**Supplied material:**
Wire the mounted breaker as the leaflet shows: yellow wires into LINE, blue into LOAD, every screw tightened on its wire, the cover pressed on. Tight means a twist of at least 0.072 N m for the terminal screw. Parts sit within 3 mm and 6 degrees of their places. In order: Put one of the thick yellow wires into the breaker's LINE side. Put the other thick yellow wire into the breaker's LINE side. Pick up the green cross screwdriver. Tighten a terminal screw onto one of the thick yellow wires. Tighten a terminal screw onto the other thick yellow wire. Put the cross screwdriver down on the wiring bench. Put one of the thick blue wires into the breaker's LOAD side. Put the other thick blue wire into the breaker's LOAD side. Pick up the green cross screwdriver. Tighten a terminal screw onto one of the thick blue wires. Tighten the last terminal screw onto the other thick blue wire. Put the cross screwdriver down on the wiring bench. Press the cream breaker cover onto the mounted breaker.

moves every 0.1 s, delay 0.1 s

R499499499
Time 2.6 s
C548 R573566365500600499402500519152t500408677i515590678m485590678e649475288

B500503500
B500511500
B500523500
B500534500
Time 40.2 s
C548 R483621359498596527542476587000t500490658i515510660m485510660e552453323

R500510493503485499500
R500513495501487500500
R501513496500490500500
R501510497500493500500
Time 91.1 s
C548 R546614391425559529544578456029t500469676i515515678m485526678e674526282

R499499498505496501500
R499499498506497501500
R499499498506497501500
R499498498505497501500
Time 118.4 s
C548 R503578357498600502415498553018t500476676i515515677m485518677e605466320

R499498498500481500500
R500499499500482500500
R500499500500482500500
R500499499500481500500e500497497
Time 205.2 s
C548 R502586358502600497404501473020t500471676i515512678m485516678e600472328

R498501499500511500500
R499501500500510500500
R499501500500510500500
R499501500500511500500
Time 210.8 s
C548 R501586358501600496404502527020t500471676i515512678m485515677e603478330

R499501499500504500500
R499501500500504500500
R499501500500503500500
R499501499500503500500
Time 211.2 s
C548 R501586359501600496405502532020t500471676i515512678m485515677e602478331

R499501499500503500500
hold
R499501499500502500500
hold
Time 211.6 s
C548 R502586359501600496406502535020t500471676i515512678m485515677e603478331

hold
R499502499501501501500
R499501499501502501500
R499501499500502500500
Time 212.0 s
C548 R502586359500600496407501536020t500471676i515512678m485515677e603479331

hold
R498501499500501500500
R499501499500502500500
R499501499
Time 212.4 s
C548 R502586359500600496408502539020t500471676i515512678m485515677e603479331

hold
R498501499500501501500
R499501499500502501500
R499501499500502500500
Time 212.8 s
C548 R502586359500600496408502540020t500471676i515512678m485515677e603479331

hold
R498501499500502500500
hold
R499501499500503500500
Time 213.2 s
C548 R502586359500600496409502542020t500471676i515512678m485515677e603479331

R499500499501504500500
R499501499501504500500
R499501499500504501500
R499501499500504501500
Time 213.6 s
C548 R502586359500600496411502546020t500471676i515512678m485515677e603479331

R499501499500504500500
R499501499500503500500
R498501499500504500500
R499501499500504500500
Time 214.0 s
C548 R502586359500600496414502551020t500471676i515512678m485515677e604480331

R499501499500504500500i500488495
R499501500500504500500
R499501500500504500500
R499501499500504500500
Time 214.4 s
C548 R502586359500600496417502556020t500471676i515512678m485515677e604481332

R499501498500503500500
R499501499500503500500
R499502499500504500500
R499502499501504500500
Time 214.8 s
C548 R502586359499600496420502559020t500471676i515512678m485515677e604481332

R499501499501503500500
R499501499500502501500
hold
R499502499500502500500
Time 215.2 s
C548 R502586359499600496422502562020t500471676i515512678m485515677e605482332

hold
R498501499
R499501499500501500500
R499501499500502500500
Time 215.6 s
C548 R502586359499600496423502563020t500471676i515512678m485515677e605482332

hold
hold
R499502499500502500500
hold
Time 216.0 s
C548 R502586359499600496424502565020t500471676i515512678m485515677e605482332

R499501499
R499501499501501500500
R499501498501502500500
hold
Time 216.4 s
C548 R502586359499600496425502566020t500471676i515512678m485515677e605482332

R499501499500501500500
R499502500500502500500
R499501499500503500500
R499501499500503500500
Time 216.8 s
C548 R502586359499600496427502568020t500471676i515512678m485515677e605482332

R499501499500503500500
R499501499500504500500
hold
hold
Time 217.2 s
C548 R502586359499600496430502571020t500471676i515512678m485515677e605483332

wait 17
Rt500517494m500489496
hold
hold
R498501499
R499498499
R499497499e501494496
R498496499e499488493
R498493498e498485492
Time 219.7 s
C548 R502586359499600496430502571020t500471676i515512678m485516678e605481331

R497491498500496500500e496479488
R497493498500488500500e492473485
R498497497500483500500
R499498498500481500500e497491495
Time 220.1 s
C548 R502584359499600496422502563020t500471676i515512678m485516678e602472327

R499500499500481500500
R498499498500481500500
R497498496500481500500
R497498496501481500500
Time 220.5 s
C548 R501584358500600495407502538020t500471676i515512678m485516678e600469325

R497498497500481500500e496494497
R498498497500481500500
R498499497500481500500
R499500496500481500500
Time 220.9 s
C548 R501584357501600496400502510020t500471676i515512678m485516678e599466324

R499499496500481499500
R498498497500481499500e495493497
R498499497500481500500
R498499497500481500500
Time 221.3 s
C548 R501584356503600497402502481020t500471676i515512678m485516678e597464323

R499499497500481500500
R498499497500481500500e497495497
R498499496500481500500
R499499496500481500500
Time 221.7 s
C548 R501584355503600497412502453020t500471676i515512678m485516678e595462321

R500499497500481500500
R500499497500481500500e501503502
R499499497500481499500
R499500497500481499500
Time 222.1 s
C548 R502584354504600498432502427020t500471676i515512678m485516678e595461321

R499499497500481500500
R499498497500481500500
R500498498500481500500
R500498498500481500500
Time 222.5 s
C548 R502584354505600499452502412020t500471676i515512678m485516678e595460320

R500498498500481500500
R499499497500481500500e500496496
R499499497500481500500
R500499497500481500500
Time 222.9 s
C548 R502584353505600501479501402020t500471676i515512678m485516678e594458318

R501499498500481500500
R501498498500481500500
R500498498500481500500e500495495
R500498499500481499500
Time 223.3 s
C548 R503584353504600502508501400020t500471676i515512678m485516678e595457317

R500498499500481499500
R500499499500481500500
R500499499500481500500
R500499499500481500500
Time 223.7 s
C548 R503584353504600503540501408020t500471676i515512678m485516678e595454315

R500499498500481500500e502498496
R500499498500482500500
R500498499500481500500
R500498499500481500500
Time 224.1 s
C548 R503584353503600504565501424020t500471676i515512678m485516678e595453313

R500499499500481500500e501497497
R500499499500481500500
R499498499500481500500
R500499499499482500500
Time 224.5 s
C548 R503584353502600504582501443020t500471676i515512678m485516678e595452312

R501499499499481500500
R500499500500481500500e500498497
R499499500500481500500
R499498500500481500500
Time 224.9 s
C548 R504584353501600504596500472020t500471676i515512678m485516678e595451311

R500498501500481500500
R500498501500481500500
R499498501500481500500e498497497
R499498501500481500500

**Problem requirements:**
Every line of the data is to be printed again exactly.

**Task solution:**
Wire the mounted breaker as the leaflet shows: yellow wires into LINE, blue into LOAD, every screw tightened on its wire, the cover pressed on. Tight means a twist of at least 0.072 N m for the terminal screw. Parts sit within 3 mm and 6 degrees of their places. In order: Put one of the thick yellow wires into the breaker's LINE side. Put the other thick yellow wire into the breaker's LINE side. Pick up the green cross screwdriver. Tighten a terminal screw onto one of the thick yellow wires. Tighten a terminal screw onto the other thick yellow wire. Put the cross screwdriver down on the wiring bench. Put one of the thick blue wires into the breaker's LOAD side. Put the other thick blue wire into the breaker's LOAD side. Pick up the green cross screwdriver. Tighten a terminal screw onto one of the thick blue wires. Tighten the last terminal screw onto the other thick blue wire. Put the cross screwdriver down on the wiring bench. Press the cream breaker cover onto the mounted breaker.

moves every 0.1 s, delay 0.1 s

R499499499
Time 2.6 s
C548 R573566365500600499402500519152t500408677i515590678m485590678e649475288

B500503500
B500511500
B500523500
B500534500
Time 40.2 s
C548 R483621359498596527542476587000t500490658i515510660m485510660e552453323

R500510493503485499500
R500513495501487500500
R501513496500490500500
R501510497500493500500
Time 91.1 s
C548 R546614391425559529544578456029t500469676i515515678m485526678e674526282

R499499498505496501500
R499499498506497501500
R499499498506497501500
R499498498505497501500
Time 118.4 s
C548 R503578357498600502415498553018t500476676i515515677m485518677e605466320

R499498498500481500500
R500499499500482500500
R500499500500482500500
R500499499500481500500e500497497
Time 205.2 s
C548 R502586358502600497404501473020t500471676i515512678m485516678e600472328

R498501499500511500500
R499501500500510500500
R499501500500510500500
R499501500500511500500
Time 210.8 s
C548 R501586358501600496404502527020t500471676i515512678m485515677e603478330

R499501499500504500500
R499501500500504500500
R499501500500503500500
R499501499500503500500
Time 211.2 s
C548 R501586359501600496405502532020t500471676i515512678m485515677e602478331

R499501499500503500500
hold
R499501499500502500500
hold
Time 211.6 s
C548 R502586359501600496406502535020t500471676i515512678m485515677e603478331

hold
R499502499501501501500
R499501499501502501500
R499501499500502500500
Time 212.0 s
C548 R502586359500600496407501536020t500471676i515512678m485515677e603479331

hold
R498501499500501500500
R499501499500502500500
R499501499
Time 212.4 s
C548 R502586359500600496408502539020t500471676i515512678m485515677e603479331

hold
R498501499500501501500
R499501499500502501500
R499501499500502500500
Time 212.8 s
C548 R502586359500600496408502540020t500471676i515512678m485515677e603479331

hold
R498501499500502500500
hold
R499501499500503500500
Time 213.2 s
C548 R502586359500600496409502542020t500471676i515512678m485515677e603479331

R499500499501504500500
R499501499501504500500
R499501499500504501500
R499501499500504501500
Time 213.6 s
C548 R502586359500600496411502546020t500471676i515512678m485515677e603479331

R499501499500504500500
R499501499500503500500
R498501499500504500500
R499501499500504500500
Time 214.0 s
C548 R502586359500600496414502551020t500471676i515512678m485515677e604480331

R499501499500504500500i500488495
R499501500500504500500
R499501500500504500500
R499501499500504500500
Time 214.4 s
C548 R502586359500600496417502556020t500471676i515512678m485515677e604481332

R499501498500503500500
R499501499500503500500
R499502499500504500500
R499502499501504500500
Time 214.8 s
C548 R502586359499600496420502559020t500471676i515512678m485515677e604481332

R499501499501503500500
R499501499500502501500
hold
R499502499500502500500
Time 215.2 s
C548 R502586359499600496422502562020t500471676i515512678m485515677e605482332

hold
R498501499
R499501499500501500500
R499501499500502500500
Time 215.6 s
C548 R502586359499600496423502563020t500471676i515512678m485515677e605482332

hold
hold
R499502499500502500500
hold
Time 216.0 s
C548 R502586359499600496424502565020t500471676i515512678m485515677e605482332

R499501499
R499501499501501500500
R499501498501502500500
hold
Time 216.4 s
C548 R502586359499600496425502566020t500471676i515512678m485515677e605482332

R499501499500501500500
R499502500500502500500
R499501499500503500500
R499501499500503500500
Time 216.8 s
C548 R502586359499600496427502568020t500471676i515512678m485515677e605482332

R499501499500503500500
R499501499500504500500
hold
hold
Time 217.2 s
C548 R502586359499600496430502571020t500471676i515512678m485515677e605483332

wait 17
Rt500517494m500489496
hold
hold
R498501499
R499498499
R499497499e501494496
R498496499e499488493
R498493498e498485492
Time 219.7 s
C548 R502586359499600496430502571020t500471676i515512678m485516678e605481331

R497491498500496500500e496479488
R497493498500488500500e492473485
R498497497500483500500
R499498498500481500500e497491495
Time 220.1 s
C548 R502584359499600496422502563020t500471676i515512678m485516678e602472327

R499500499500481500500
R498499498500481500500
R497498496500481500500
R497498496501481500500
Time 220.5 s
C548 R501584358500600495407502538020t500471676i515512678m485516678e600469325

R497498497500481500500e496494497
R498498497500481500500
R498499497500481500500
R499500496500481500500
Time 220.9 s
C548 R501584357501600496400502510020t500471676i515512678m485516678e599466324

R499499496500481499500
R498498497500481499500e495493497
R498499497500481500500
R498499497500481500500
Time 221.3 s
C548 R501584356503600497402502481020t500471676i515512678m485516678e597464323

R499499497500481500500
R498499497500481500500e497495497
R498499496500481500500
R499499496500481500500
Time 221.7 s
C548 R501584355503600497412502453020t500471676i515512678m485516678e595462321

R500499497500481500500
R500499497500481500500e501503502
R499499497500481499500
R499500497500481499500
Time 222.1 s
C548 R502584354504600498432502427020t500471676i515512678m485516678e595461321

R499499497500481500500
R499498497500481500500
R500498498500481500500
R500498498500481500500
Time 222.5 s
C548 R502584354505600499452502412020t500471676i515512678m485516678e595460320

R500498498500481500500
R499499497500481500500e500496496
R499499497500481500500
R500499497500481500500
Time 222.9 s
C548 R502584353505600501479501402020t500471676i515512678m485516678e594458318

R501499498500481500500
R501498498500481500500
R500498498500481500500e500495495
R500498499500481499500
Time 223.3 s
C548 R503584353504600502508501400020t500471676i515512678m485516678e595457317

R500498499500481499500
R500499499500481500500
R500499499500481500500
R500499499500481500500
Time 223.7 s
C548 R503584353504600503540501408020t500471676i515512678m485516678e595454315

R500499498500481500500e502498496
R500499498500482500500
R500498499500481500500
R500498499500481500500
Time 224.1 s
C548 R503584353503600504565501424020t500471676i515512678m485516678e595453313

R500499499500481500500e501497497
R500499499500481500500
R499498499500481500500
R500499499499482500500
Time 224.5 s
C548 R503584353502600504582501443020t500471676i515512678m485516678e595452312

R501499499499481500500
R500499500500481500500e500498497
R499499500500481500500
R499498500500481500500
Time 224.9 s
C548 R504584353501600504596500472020t500471676i515512678m485516678e595451311

R500498501500481500500
R500498501500481500500
R499498501500481500500e498497497
R499498501500481500500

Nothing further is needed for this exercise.